Alternatively, authors can identify in the text where each element of the CONSORT checklist is addressed [26]. This approach has no impact on the format of the article, but requires the authors to mark up the text. While that format should help to avoid omissions, some checklist items do not refer to a specific piece of information in a single location, and so this is not in my view a workable solution in general.

A different approach to structure is to adopt a more tabular format akin to completing a tax form, as is required for example on clinical trials registers. In fact, several structural elements are already routinely used in reports of randomised trials. Almost certainly the most successful impact of CONSORT has been the flow diagram, which is now included in the majority of published trial reports. The diagram depicts the flow of participants through the trial, from enrolment through allocation and follow up to analysis. Readers, including peer reviewers, can quickly see the numbers of randomised participants, identify when and why some were lost to follow-up, and the extent to which the numbers analysed reflect the numbers randomised. Other structures within most reports of trial results are a structured abstract and a table showing the baseline characteristics of each intervention group (usually as Table 1).
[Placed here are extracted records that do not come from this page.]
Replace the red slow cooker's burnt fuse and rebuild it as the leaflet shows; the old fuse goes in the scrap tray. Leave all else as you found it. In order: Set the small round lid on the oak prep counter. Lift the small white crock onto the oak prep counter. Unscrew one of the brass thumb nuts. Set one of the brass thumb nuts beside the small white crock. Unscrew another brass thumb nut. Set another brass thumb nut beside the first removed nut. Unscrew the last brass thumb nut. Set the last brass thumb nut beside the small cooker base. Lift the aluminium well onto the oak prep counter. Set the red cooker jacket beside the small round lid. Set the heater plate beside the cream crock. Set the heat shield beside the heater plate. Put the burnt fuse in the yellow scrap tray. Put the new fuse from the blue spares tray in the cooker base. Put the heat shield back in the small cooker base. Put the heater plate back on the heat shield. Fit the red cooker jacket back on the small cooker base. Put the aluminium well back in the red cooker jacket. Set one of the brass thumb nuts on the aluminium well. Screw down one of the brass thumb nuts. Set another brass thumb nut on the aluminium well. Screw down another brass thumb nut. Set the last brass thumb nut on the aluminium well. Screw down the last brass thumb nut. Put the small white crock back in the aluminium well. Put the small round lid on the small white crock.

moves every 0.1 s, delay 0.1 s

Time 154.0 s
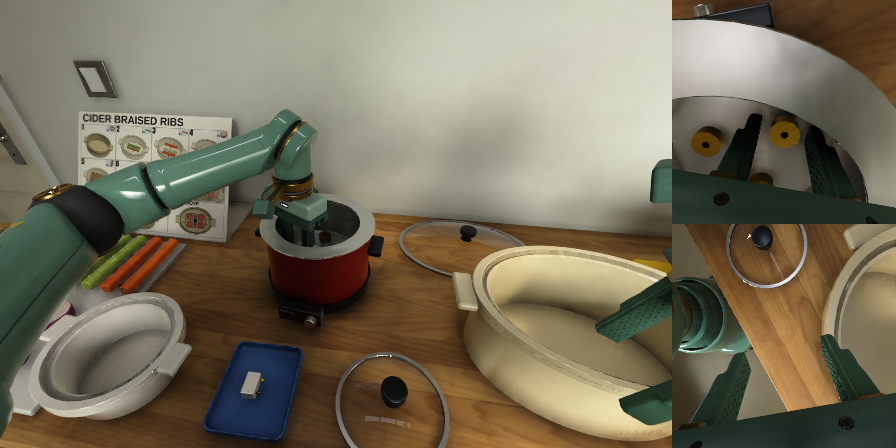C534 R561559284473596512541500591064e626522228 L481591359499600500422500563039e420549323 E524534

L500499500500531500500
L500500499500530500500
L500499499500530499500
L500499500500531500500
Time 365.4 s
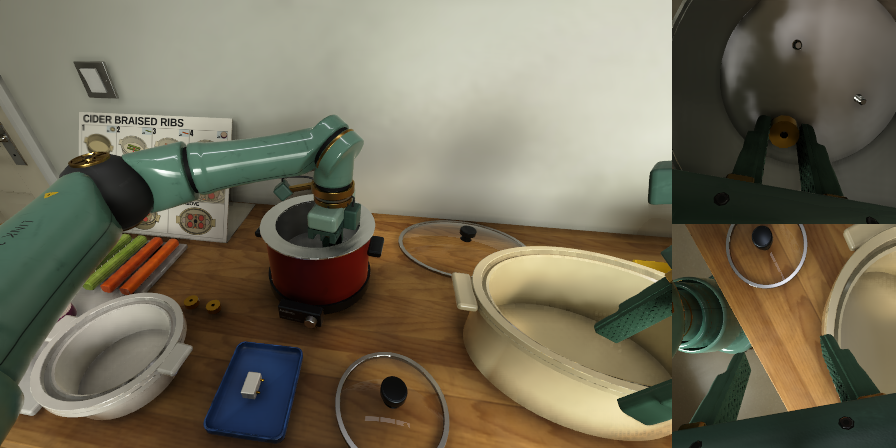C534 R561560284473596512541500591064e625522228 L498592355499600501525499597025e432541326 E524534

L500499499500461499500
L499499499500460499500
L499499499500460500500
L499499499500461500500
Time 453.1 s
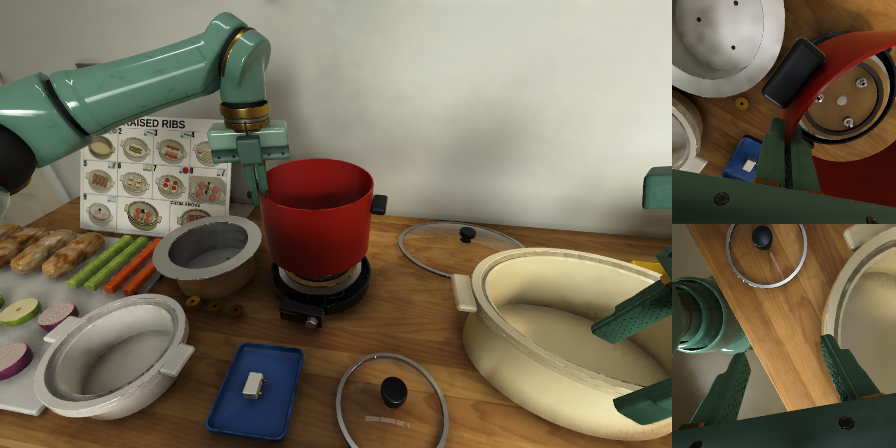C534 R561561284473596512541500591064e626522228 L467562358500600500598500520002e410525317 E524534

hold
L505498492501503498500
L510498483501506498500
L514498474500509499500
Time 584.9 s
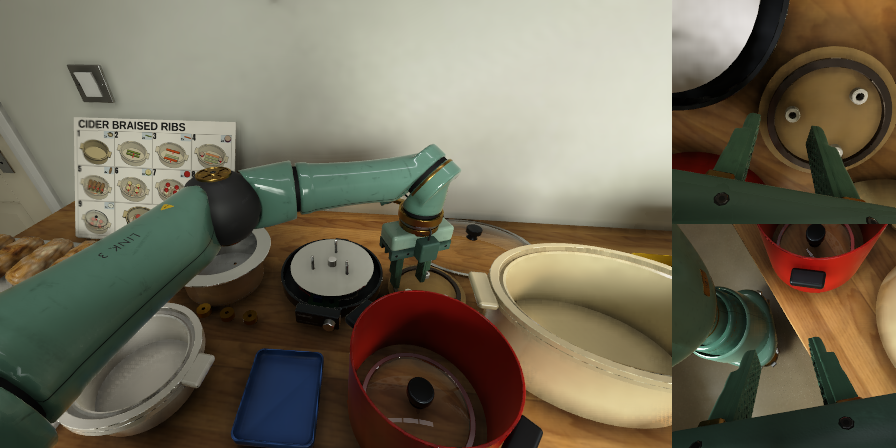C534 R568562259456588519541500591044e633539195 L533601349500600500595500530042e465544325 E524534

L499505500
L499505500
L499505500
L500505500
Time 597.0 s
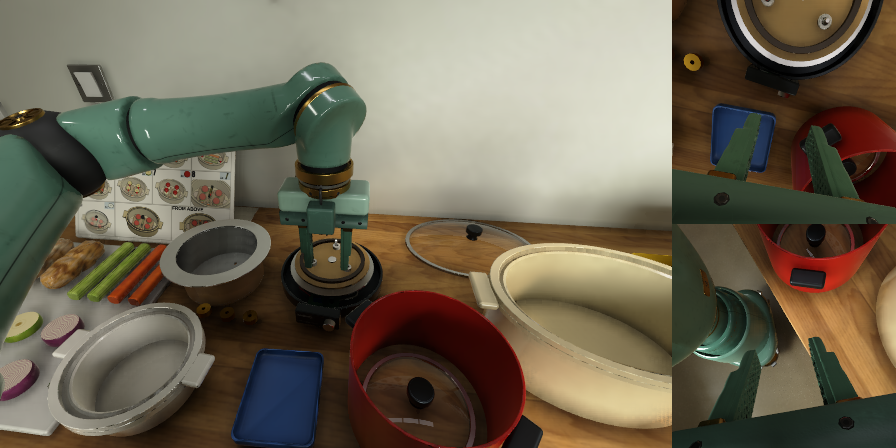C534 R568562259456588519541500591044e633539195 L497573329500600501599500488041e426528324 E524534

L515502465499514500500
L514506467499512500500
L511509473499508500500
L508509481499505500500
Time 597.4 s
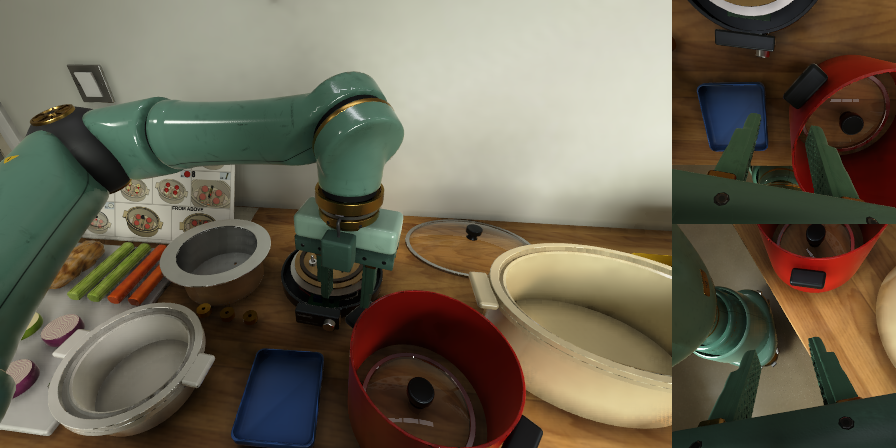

But it is simple, and I believe desirable, to include other elements within explicit displays (tables or boxes), such as eligibility criteria, details of interventions, outcomes, and primary results. Currently, such information is rarely included as a display in published articles. The suggestion is intended to make key information easy to locate rather than to require a rigid format. Thus the same displays can easily accommodate the modified recommendations in several extensions to CONSORT (http://www.consort-statement.org/extensions). A similar idea has been proposed for articles reporting prognostic studies of tumour markers [27].

Readability is often put forward as an argument against structure. This would be a stronger argument if current research reports were highly readable, but many are not. One reason is that much factual information is embedded within the text, which works especially poorly for trial results. Readability is certainly desirable, but far more important are reliability and relevance [28], and crucially important too is reproducibility, which of course requires complete reporting. One reason for suggesting greater use of structural elements is to pull apart factual information from narrative, making it easier both to locate specific information and also to understand the broad sweep of a study without being diverted by all the details, important though they are.

Greater use of structure within research articles (not just for randomised controlled trials) would improve completeness by helping authors ensure they address key issues. It would also greatly aid reviewers and editors in appraising articles, and it would assist future systematic reviewers who currently struggle to find the key information they seek. Indeed, more structure would also aid text-mining. In the future, trial results will perhaps appear only in registries, presumably in a highly structured format, with journals carrying only narrative discussions of their findings [29]. Such a radical change does not seem imminent, however.

In the initial editorial published when Trials was launched, the editors wrote that ‘we believe that there is scope for new and better ways to report the findings of trials. Trials will develop and refine innovative approaches to improving communication about trials’ [30]. As yet there has been very little activity on this theme. We encourage contributions, both suggestions for suitable formats and also specific examples of real trial results presented in alternative formats. This editorial is thus the first contribution in a new Trials series on ‘New ways to publish research findings’.